Alors que les lecteurs des médias français sont amenés à croire que cette opération est le résultat d’un travail à la Sherlock Holmes de la part du GéPS, les histoires sensationnelles et les accusations qu’il a partagées avec certains journalistes étaient connues depuis des années par les autorités françaises. A ce stade, les accusations de traite des êtres humains et d’abus sexuels sur des femmes étrangères n’ont jamais été confirmées par une décision de justice en Europe.

En outre, deux chercheurs ont étudié les témoignages des soi-disant victimes d’abus sexuels et ont souligné leur manque de fiabilité : le chercheur italien Massimo Introvigne dans son livre Sacred Eroticism : Tantra and Eros in the Movement for Spiritual Integration into the Absolute (MISA) (Milan et Udine : Mimesis International, 2022) et la suédoise Liselotte Frisk, aujourd’hui décédée, dans ses recherches sur le cas de femmes finlandaises affirmant avoir été victimes d’une agression sexuelle.

Dans le récit public de Gascan, il n’y a rien de nouveau, si ce n’est l’affirmation selon laquelle, en novembre 2023, plusieurs femmes auraient été retenues captives dans huit maisons et appartements en France pour être abusées sexuellement par Bivolaru.

De manière surprenante pour les 175 policiers portant des gilets pare-balles et armés de fusils semi-automatiques, aucune des femmes qui auraient été “libérées” et interrogées par la police n’a confirmé l’histoire de Gascan, mais par contre de nombreuses femmes ont été victimes de gardes à vue abusives dans des conditions humiliantes et traumatisantes, au cours desquelles de graves violations de la loi ont été commises, comme l’a révélé Human rights Without Frontiers lors d’entretiens avec une vingtaine de pratiquantes de yoga.
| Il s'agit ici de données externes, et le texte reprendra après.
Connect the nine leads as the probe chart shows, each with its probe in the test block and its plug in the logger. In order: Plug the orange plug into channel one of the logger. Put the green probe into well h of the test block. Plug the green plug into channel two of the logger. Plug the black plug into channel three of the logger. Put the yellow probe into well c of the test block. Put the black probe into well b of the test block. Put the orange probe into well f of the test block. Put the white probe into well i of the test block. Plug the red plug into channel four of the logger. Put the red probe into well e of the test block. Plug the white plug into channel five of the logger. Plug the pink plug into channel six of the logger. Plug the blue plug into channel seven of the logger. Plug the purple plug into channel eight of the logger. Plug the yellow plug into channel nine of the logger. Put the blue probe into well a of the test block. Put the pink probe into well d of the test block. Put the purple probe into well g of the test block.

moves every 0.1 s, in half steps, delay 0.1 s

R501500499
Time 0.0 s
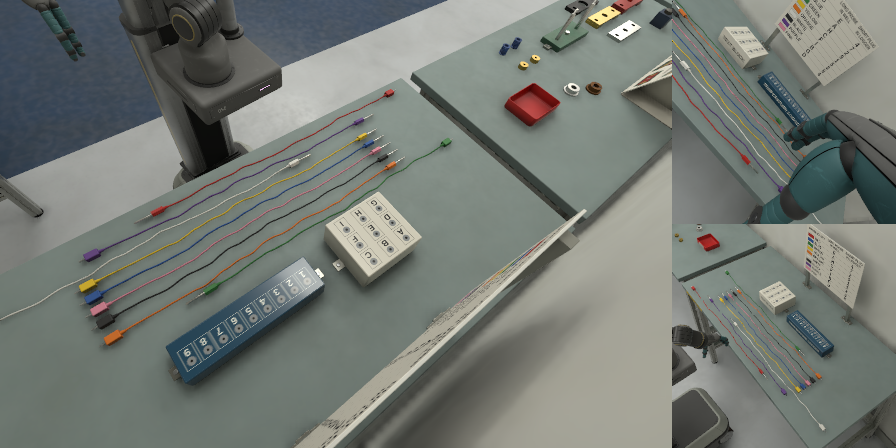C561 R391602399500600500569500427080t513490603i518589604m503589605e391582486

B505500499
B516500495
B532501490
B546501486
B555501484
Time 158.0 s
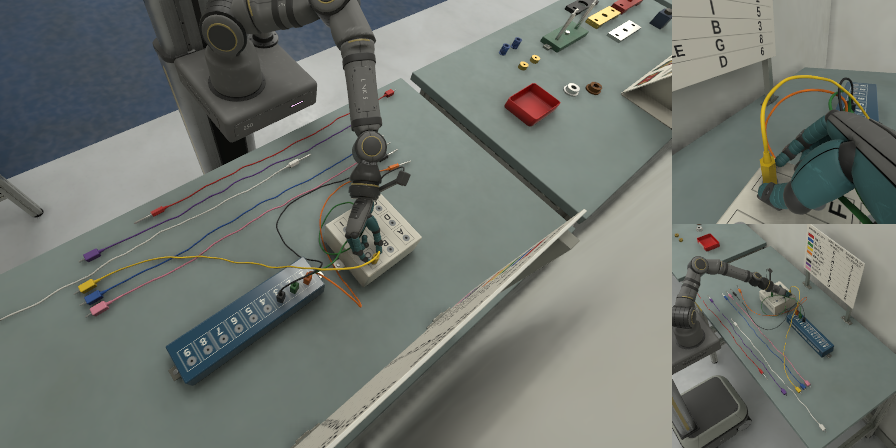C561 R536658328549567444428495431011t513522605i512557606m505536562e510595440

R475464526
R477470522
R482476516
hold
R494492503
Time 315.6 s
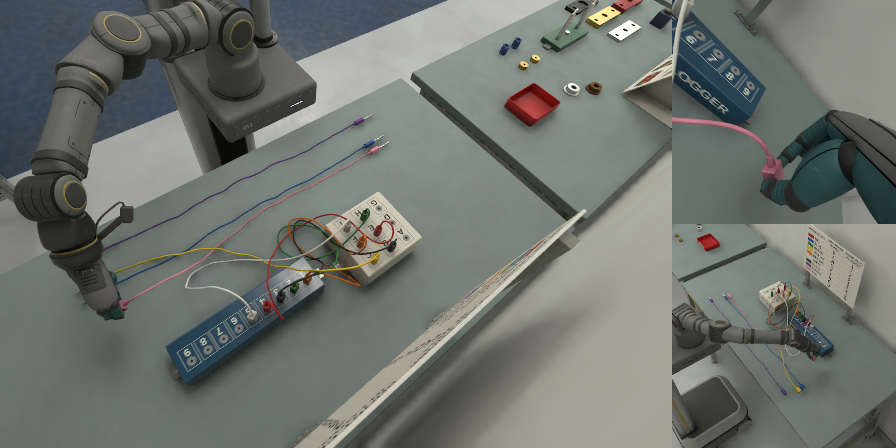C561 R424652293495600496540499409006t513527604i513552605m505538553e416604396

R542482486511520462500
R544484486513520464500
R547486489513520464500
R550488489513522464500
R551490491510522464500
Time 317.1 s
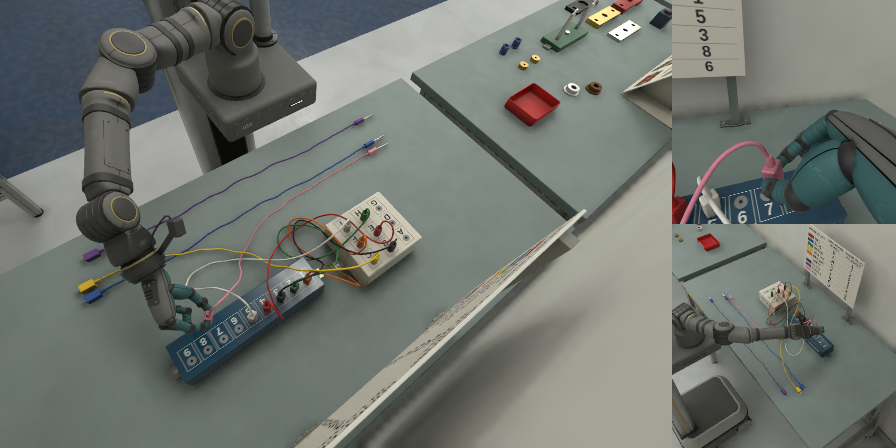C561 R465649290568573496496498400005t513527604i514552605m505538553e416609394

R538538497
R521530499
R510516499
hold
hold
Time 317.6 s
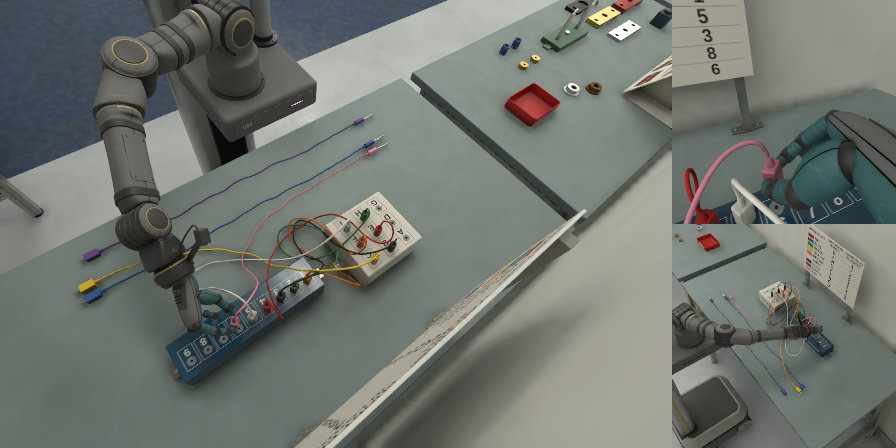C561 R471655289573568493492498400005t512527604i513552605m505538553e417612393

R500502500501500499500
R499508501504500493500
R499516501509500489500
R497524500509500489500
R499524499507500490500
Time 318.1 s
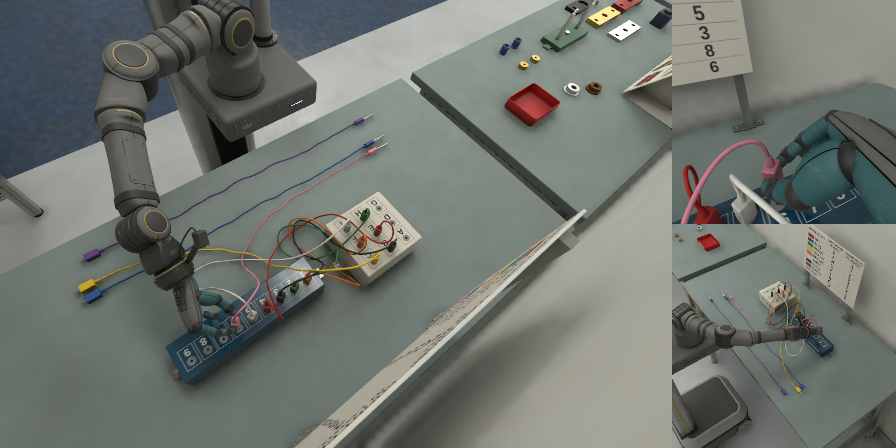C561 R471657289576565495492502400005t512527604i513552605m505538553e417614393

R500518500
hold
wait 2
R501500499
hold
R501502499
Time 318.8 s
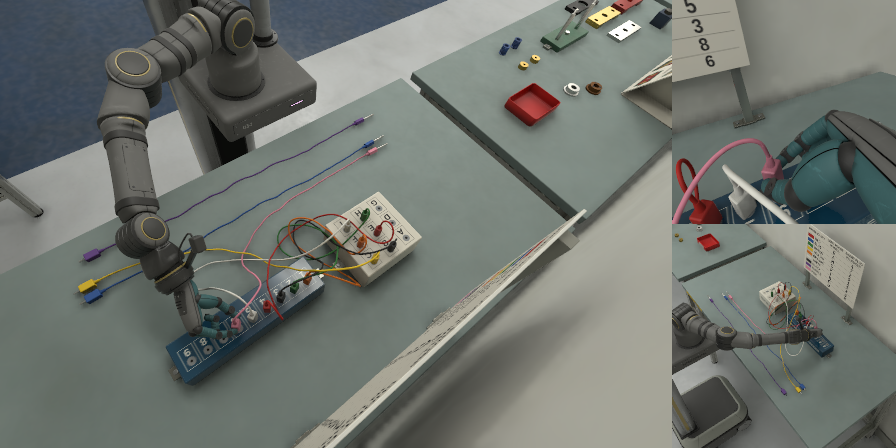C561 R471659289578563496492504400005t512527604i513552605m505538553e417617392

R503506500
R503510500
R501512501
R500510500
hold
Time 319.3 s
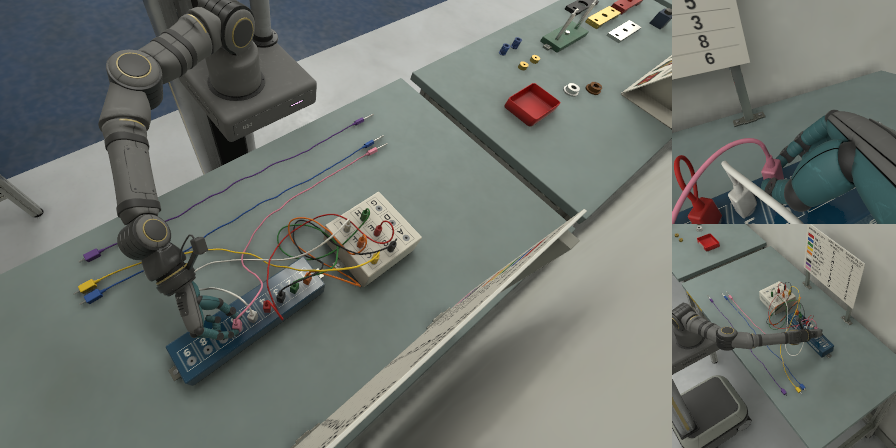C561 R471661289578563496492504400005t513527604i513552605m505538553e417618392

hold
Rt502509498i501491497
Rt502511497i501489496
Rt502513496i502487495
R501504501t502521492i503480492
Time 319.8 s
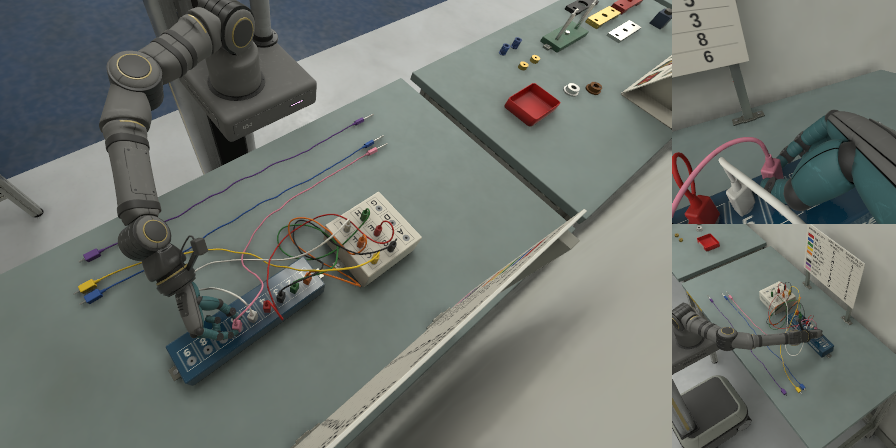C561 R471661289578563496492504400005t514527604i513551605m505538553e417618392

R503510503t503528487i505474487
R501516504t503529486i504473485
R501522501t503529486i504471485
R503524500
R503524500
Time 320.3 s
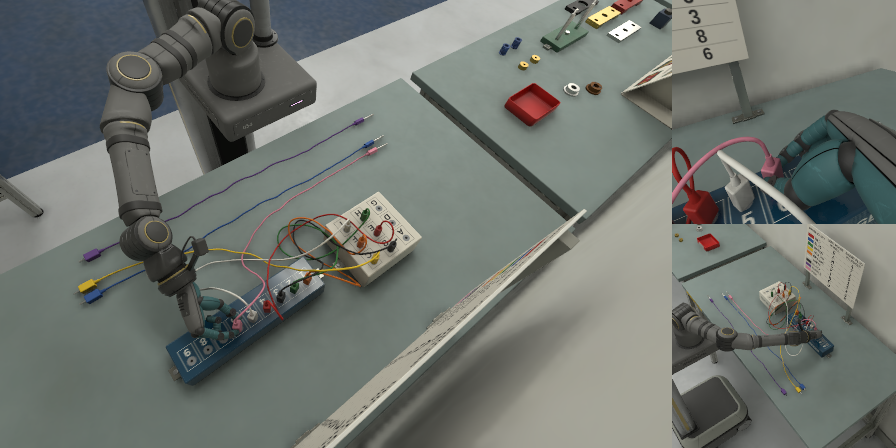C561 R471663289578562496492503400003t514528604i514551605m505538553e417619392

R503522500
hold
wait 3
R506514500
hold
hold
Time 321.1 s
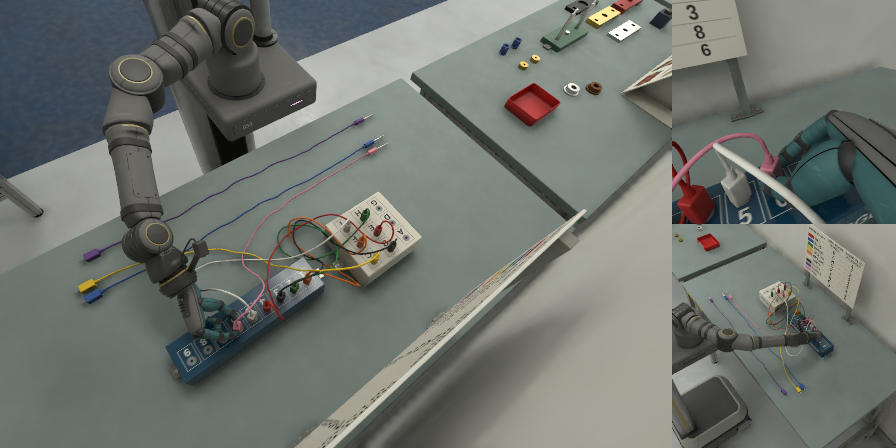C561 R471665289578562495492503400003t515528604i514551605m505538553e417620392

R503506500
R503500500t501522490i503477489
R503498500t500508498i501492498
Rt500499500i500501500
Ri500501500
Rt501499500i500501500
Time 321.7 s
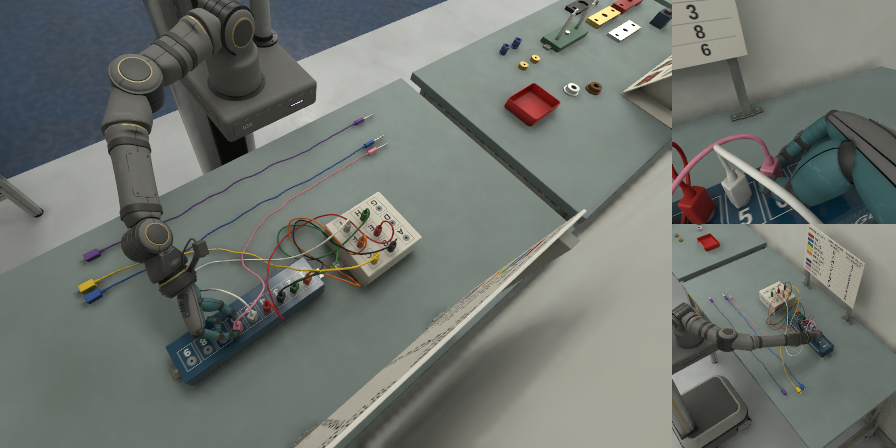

La question de savoir si la fausse histoire de Gascan concernant les allégations de traite et de séquestration de plusieurs femmes étrangères pour abus sexuels en France a réellement influencé la MIVILUDES et les autorités judiciaires françaises dans la décision qui a été prise de lancer une opération d’une telle ampleur ne faisant aucune victime ne pourra être vérifiée que si l’accès à des documents administratifs clés de la MIVILUDES est accordé aux chercheurs.